J’ai été réveillé par un appel téléphonique de la mère de Bogdan, elle n’avait pas l’air heureuse :
– Nous sommes une famille et tu laisses un garçon sortir de la maison sans petit-déjeuner ! Tu manges la viande que Bogdan t’a rapportée de chez nous mais tu ne peux pas t’occuper de lui ? – J’ai entendu dans le récepteur
– Bonjour, je suis également heureux d’avoir de vos nouvelles. Je suis désolé, mais nous avons un nouveau-né à la maison et il est la première chose dont nous nous occupons. Je pense qu’un homme de dix-neuf ans peut se préparer un petit-déjeuner à partir de produits tout prêts. Et maintenant, au revoir. – Je lui ai dit d’un ton aussi sec que possible
Ma fille a bien dormi pendant la journée. Elle ne se réveillait que pour manger et se changer. Après un moment, j’ai décidé d’aller à la cuisine pour préparer quelque chose à manger. J’ai trouvé un spectacle terrible. Des flocons d’avoine brûlés jonchaient la cuisinière, des miettes de pain recouvraient le comptoir et des boulettes de pâte partiellement décongelées et émiettées gisaient sur le sol. Au milieu de cette pagaille se tenait Bogdan, parlant à quelqu’un au téléphone.
– Oui, vous pouvez dormir ici. Ce ne sera pas un problème. Prends juste des boules Quiès avec toi parce que ce connard va crier toute la nuit. – J’ai entendu
Je me sentais si triste que je n’avais plus de mots. Nous lui donnons un toit, il perturbe mon sommeil en entrant dans ma chambre sans prévenir et maintenant il insulte ma fille.
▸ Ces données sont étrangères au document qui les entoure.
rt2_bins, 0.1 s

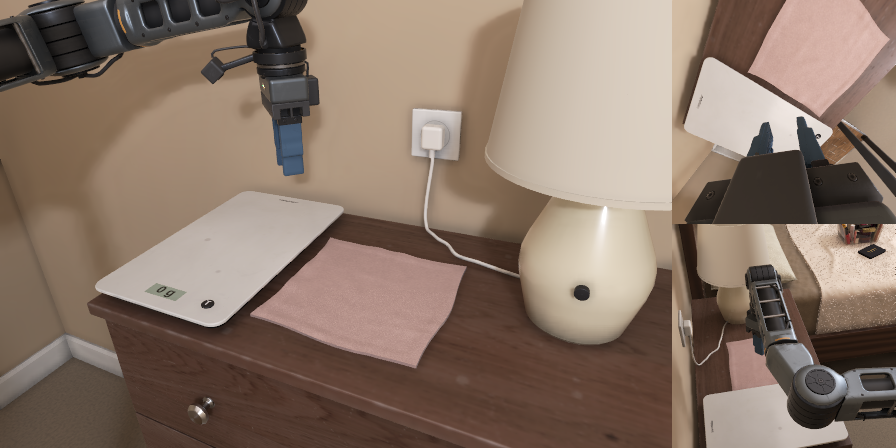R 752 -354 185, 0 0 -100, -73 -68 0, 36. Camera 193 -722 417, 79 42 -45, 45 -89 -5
– Bonjour, Bogdan. – J’ai commencé
– Je vous rappellerai plus tard. – dit le garçon embarrassé au téléphone
C’était une conversation très intéressante, étant donné que nous n’avions pas accepté que Bogdan soit invité dans notre appartement. Je lui ai dit d’appeler sa mère et de lui dire de commencer à chercher un appartement pour son “connard”, comme le garçon l’a joliment dit.
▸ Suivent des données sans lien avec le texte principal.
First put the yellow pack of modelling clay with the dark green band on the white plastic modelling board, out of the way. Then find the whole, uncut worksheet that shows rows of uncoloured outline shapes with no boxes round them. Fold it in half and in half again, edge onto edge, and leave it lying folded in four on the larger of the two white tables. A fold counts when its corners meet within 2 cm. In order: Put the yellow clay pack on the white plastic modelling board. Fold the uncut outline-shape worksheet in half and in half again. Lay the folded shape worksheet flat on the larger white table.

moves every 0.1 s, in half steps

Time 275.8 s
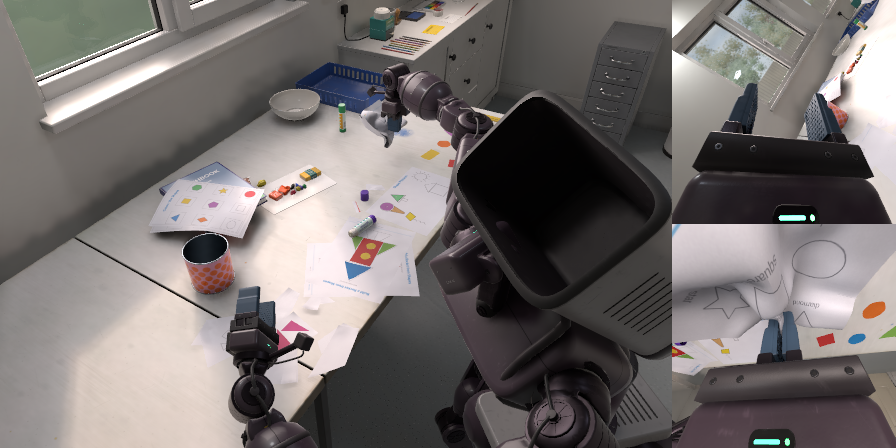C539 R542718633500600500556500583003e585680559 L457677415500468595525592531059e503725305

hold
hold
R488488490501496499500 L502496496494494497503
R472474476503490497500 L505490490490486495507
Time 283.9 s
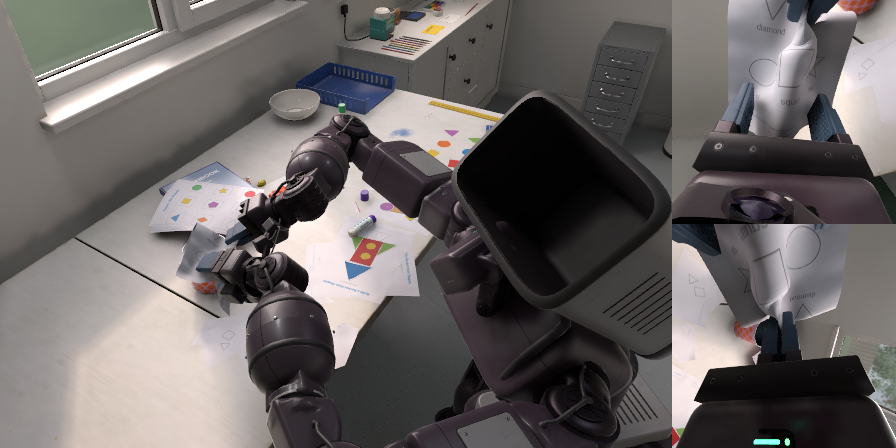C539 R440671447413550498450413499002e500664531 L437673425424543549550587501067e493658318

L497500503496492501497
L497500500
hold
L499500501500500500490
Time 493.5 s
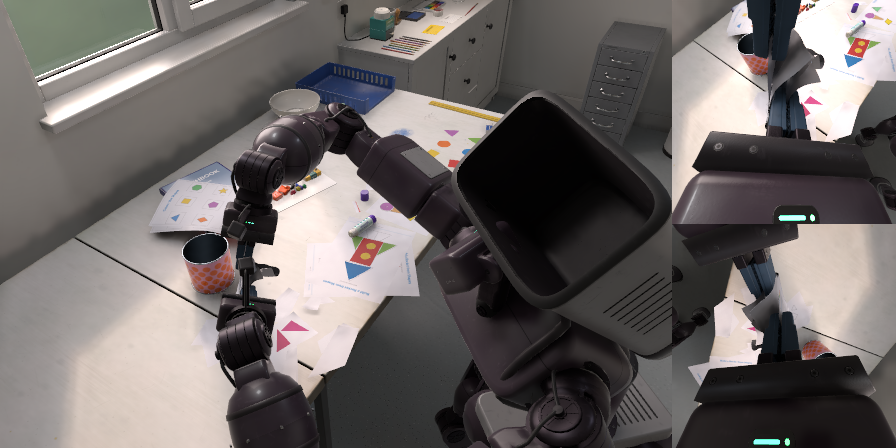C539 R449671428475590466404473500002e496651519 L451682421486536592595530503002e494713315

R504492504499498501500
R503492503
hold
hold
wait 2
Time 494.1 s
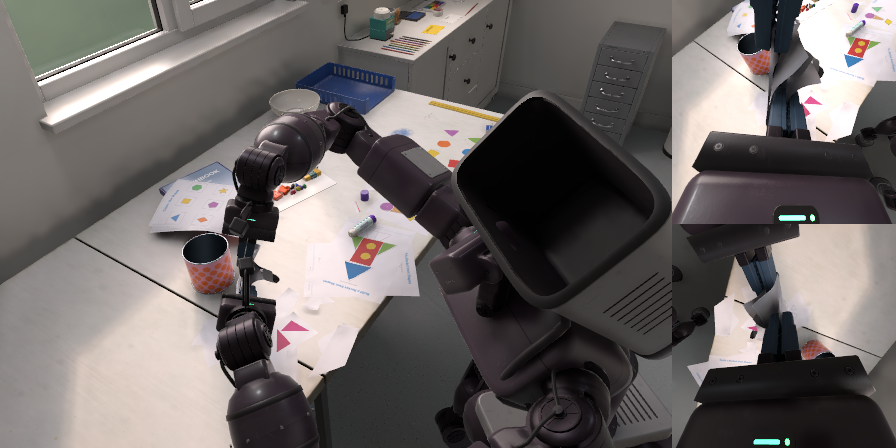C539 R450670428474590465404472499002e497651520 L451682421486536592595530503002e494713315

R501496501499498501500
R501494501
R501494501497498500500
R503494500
Le soir, mon mari est revenu, visiblement indigné, et m’a informée que la mère du garçon voulait me parler d’urgence et qu’elle viendrait le lendemain.
– D’accord, chéri. – J’ai répondu calmement – Je veux juste dire que je n’ai aucune envie d’être la bonne d’un homme adulte qui, en plus, n’a aucun respect pour notre enfant et les règles de la maison. Bogdan doit partir d’ici.
Bogdan est rentré chez lui avec sa mère. Je ne veux même pas compter les insultes que j’ai reçues d’elle. Selon elle, c’est de sa faute si nous n’avons pas pris soin de son petit garçon.
Je m’en fichais, tout ce qui m’importait était le soulagement que j’ai ressenti lorsque la porte a claqué derrière eux. Je me demande comment les femmes auraient agi si c’était moi qui lui avais envoyé ma fille adolescente après l’accouchement.
Bogdan n’aura certainement pas la vie facile.